Regulation of COUP‐TFII expression in Tamoxifen‐ sensitive and resistant breast cancer cells.

Tamoxifen (TAM) is used for treatment and prevention of breast cancer. TAM competes with estradiol (E 2 ) in binding estrogen receptors α and β (ERα and ER β) inhibiting proliferation. However, initially TAM‐sensitive tumors become TAM‐resistant leading to metastases. The mechanism of TAM resistance is unknown and biomarkers of TAM‐response may be of use to monitor clinical response. One possible biomarker of TAM‐response is the orphan nuclear receptor COUP‐TFII which we found reduced in TAM‐resistant breast cancer. We determined the effects of serum, phenol red, E 2 , 4‐hydroxyTAM (4‐OHT), ICI 182,780 (ICI), and a phytoestrogen resveratrol on cell proliferation and COUP‐TFII expression in TAM‐ sensitive (MCF‐7 and LCC1) and resistant (LCC9 and LY2) cell lines.
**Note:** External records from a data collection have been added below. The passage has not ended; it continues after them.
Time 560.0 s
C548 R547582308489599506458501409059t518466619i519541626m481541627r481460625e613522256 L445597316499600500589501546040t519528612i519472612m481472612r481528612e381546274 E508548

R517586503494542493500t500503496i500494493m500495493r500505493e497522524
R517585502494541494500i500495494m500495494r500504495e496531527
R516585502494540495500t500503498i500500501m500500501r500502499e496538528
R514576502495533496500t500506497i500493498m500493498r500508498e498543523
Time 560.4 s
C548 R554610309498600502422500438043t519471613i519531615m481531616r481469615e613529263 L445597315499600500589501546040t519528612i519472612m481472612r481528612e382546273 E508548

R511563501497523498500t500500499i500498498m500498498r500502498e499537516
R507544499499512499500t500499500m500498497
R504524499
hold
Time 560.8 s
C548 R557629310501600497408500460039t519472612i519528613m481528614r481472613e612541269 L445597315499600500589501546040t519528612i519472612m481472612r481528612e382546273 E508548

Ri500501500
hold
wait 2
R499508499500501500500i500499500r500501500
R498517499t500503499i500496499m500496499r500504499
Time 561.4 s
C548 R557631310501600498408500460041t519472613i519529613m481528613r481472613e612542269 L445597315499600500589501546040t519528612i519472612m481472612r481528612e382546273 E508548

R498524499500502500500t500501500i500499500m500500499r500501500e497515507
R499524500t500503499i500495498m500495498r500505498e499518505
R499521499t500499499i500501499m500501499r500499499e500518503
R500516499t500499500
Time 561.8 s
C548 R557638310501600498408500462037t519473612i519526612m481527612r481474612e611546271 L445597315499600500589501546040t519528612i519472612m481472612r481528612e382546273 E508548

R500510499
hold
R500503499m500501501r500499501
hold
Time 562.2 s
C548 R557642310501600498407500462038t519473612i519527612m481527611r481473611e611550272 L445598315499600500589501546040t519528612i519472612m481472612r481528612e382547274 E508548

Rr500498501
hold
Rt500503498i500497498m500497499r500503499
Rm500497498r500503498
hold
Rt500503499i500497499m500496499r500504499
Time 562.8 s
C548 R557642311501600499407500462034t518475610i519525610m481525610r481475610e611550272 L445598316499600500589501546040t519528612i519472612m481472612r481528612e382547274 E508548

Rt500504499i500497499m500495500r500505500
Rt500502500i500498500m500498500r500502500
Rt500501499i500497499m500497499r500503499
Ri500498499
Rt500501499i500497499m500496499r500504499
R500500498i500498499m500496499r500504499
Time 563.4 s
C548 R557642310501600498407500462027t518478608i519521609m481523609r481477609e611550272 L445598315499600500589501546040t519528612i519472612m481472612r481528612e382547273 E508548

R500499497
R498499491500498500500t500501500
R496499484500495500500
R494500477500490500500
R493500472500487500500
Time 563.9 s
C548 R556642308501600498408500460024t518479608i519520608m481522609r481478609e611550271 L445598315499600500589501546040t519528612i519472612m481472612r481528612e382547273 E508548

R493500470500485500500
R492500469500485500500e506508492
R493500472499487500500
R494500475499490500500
Results showed MCF‐7 and LCC1 cells are TAM‐sensitive, LCC9 and LY2 cells are resistant to TAM and ICI. Resveratrol inhibited proliferation in all cells. Reduced serum inhibited proliferation of TAM‐sensitive cells. Phenol red had estrogen agonist activity in a cell line‐specific manner. siRNA reduction of ERα in MCF‐7 cells did not affect COUP‐TFII expression, but PD98059 inhibited E 2 ‐induced COUP‐TFII expression. These results indicate COUP‐TFII expression is not dependent on ERα in MCF‐7 cells and suggest a possible role for ER β in regulating COUP‐TFII expression. Supported by Susan G. Komen Breast Cancer Foundation grant BCTR0201438 to CMK.